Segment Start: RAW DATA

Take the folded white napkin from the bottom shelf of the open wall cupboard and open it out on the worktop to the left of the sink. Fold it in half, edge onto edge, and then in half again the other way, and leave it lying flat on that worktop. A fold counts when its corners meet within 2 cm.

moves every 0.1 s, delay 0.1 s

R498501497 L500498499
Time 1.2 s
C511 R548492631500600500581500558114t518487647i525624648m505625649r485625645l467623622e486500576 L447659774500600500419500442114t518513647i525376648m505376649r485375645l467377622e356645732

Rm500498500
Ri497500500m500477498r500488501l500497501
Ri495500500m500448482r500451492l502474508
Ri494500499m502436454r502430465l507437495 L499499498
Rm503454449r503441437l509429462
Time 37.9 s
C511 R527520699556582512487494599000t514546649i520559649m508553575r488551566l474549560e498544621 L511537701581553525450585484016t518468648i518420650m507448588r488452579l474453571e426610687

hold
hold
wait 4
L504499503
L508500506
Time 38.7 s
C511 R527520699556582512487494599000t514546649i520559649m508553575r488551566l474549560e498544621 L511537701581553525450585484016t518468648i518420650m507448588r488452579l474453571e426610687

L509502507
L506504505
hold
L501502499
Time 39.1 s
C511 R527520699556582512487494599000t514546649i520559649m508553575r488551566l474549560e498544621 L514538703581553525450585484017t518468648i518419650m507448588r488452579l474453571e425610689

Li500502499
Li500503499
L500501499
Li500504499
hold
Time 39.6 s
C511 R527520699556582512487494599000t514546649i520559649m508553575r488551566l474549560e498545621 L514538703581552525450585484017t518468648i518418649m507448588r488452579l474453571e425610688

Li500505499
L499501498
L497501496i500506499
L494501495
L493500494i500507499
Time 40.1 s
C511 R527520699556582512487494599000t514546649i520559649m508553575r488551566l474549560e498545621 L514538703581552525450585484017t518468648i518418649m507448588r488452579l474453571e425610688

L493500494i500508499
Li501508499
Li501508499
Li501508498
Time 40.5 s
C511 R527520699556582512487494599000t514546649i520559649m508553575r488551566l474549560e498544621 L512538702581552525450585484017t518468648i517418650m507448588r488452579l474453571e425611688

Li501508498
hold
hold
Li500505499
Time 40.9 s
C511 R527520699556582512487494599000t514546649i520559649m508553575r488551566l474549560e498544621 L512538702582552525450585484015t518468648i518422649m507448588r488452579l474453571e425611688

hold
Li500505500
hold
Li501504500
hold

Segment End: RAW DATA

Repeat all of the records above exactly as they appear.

Take the folded white napkin from the bottom shelf of the open wall cupboard and open it out on the worktop to the left of the sink. Fold it in half, edge onto edge, and then in half again the other way, and leave it lying flat on that worktop. A fold counts when its corners meet within 2 cm.

moves every 0.1 s, delay 0.1 s

R498501497 L500498499
Time 1.2 s
C511 R548492631500600500581500558114t518487647i525624648m505625649r485625645l467623622e486500576 L447659774500600500419500442114t518513647i525376648m505376649r485375645l467377622e356645732

Rm500498500
Ri497500500m500477498r500488501l500497501
Ri495500500m500448482r500451492l502474508
Ri494500499m502436454r502430465l507437495 L499499498
Rm503454449r503441437l509429462
Time 37.9 s
C511 R527520699556582512487494599000t514546649i520559649m508553575r488551566l474549560e498544621 L511537701581553525450585484016t518468648i518420650m507448588r488452579l474453571e426610687

hold
hold
wait 4
L504499503
L508500506
Time 38.7 s
C511 R527520699556582512487494599000t514546649i520559649m508553575r488551566l474549560e498544621 L511537701581553525450585484016t518468648i518420650m507448588r488452579l474453571e426610687

L509502507
L506504505
hold
L501502499
Time 39.1 s
C511 R527520699556582512487494599000t514546649i520559649m508553575r488551566l474549560e498544621 L514538703581553525450585484017t518468648i518419650m507448588r488452579l474453571e425610689

Li500502499
Li500503499
L500501499
Li500504499
hold
Time 39.6 s
C511 R527520699556582512487494599000t514546649i520559649m508553575r488551566l474549560e498545621 L514538703581552525450585484017t518468648i518418649m507448588r488452579l474453571e425610688

Li500505499
L499501498
L497501496i500506499
L494501495
L493500494i500507499
Time 40.1 s
C511 R527520699556582512487494599000t514546649i520559649m508553575r488551566l474549560e498545621 L514538703581552525450585484017t518468648i518418649m507448588r488452579l474453571e425610688

L493500494i500508499
Li501508499
Li501508499
Li501508498
Time 40.5 s
C511 R527520699556582512487494599000t514546649i520559649m508553575r488551566l474549560e498544621 L512538702581552525450585484017t518468648i517418650m507448588r488452579l474453571e425611688

Li501508498
hold
hold
Li500505499
Time 40.9 s
C511 R527520699556582512487494599000t514546649i520559649m508553575r488551566l474549560e498544621 L512538702582552525450585484015t518468648i518422649m507448588r488452579l474453571e425611688

hold
Li500505500
hold
Li501504500
hold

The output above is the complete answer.